2. If the BNP comes to power, will it be possible for it to go along with the excess baggage they have accumulated over the past five years in the shape of the extreme right-wing Hefajat-e-Islami or even the remnants of Jamaat-e-Islami? Specifically, will they accept the 13-point demand of Hefajat and other such groups in the lunatic fringe?
3. Assuming that the Awami League loses and is back in parliament as the opposition, does it mean the war crimes tribunal will be dismantled and all convicted criminals set free? Will the continuation of whatever has been of common good to the citizens in the AL tenure of five years be torpedoed?
4. Assuming that point 1 becomes a reality, does it mean that the Awami League has gotten so bankrupt (or ‘rotten’ to quote Khaleda Zia) as a political party that there is absolutely no chance of it ‘ever’ coming back to power?
While we mull over the above ‘what if’ hypothesis, the most important points for the citizens to consider is the following:
5. In the event of a BNP victory and capture of state power ‘democratically’, what guarantees do the citizens have that the Awami League will give a respite to street agitations, murder mayhems, human rights abuse, attacks on minorities and women as well as unending calls for hartal?
6. What assurances do we, as voters, have that tit-for-tat regime of violence and uncertainties that has been part and parcel of our so-called ‘political culture’ will end for good?
For now, there are unfortunately no convincing answers.

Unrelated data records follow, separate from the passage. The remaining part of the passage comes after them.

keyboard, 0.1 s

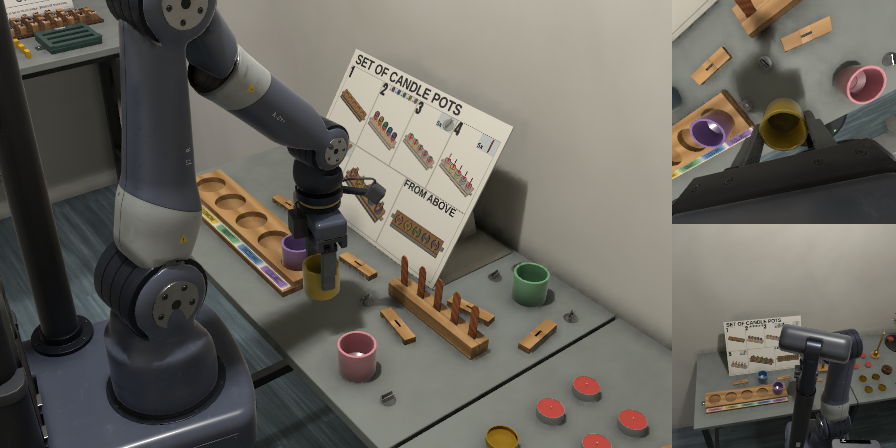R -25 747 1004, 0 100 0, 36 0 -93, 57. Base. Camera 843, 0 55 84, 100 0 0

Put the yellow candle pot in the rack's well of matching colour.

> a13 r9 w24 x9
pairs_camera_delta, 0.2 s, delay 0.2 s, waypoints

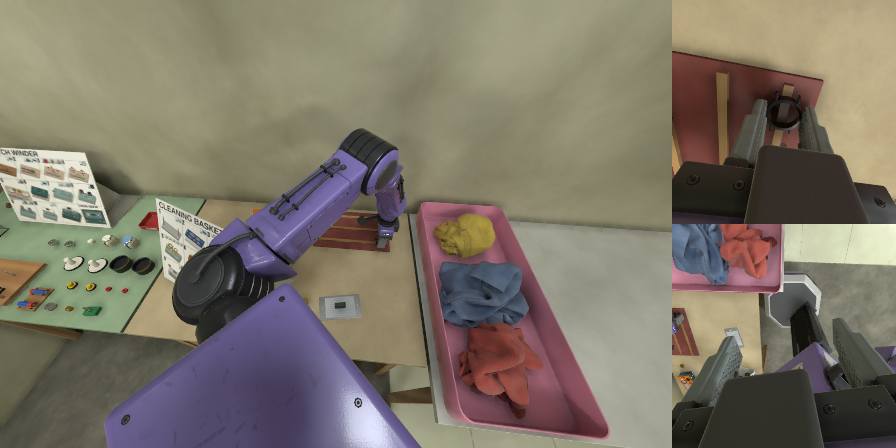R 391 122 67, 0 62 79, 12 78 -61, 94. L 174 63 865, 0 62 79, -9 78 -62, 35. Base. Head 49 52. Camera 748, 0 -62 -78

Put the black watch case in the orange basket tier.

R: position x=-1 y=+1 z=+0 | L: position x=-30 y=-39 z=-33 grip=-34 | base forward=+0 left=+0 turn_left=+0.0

The BNP’s agenda for the polls is to merely trash the Awami League’s achievements and focus on what it sees as ‘corruption, arbitrary conduct, violence, human rights abuse’ and the much misused propaganda of ‘attack on Islamist and their construed faith and belief by atheist in the government’. That the BNP cannot absolve itself from the same exact evils and the same allegations is one that bedevils the national psyche.
Likewise, the Awami League’s agenda for the polls is only to talk about its achievements, and how the nation will face the prospects of ‘militancy, bomb attacks and rehabilitation of war criminals and Taibanisation’, if the BNP wins — an old and rehashed piece of trash that does nothing more than to appease the US and its allies in the non-existent war on terror! Other than a continuation of one fear psychosis or the other, the Awami League or the BNP has nothing tangible as such on offer.
In the above scenarios, it is not the politicians but the citizens who in the end will be the perfect and ultimate losers. Whether or not the election will be held at all is speculative, yet if within the ongoing chaos a ‘respectable poll’ does come through, what will be interesting to look out for is no party having a clear majority to form a government. A ‘hung parliament’ will hopefully usher in a ‘political culture’ where the Awami League and the BNP will be left with no option but to battle it out on the parliament floor — and not on the streets, not at the cost of innocent citizens. Outdating either ‘decisive’ or ‘brutal majority’ seems to be the only answer for the time being.
I welcome the prospects — as a hung parliament will ensure that the people, the citizens will be spared the ‘pain’ of being hanged by politicians repeatedly!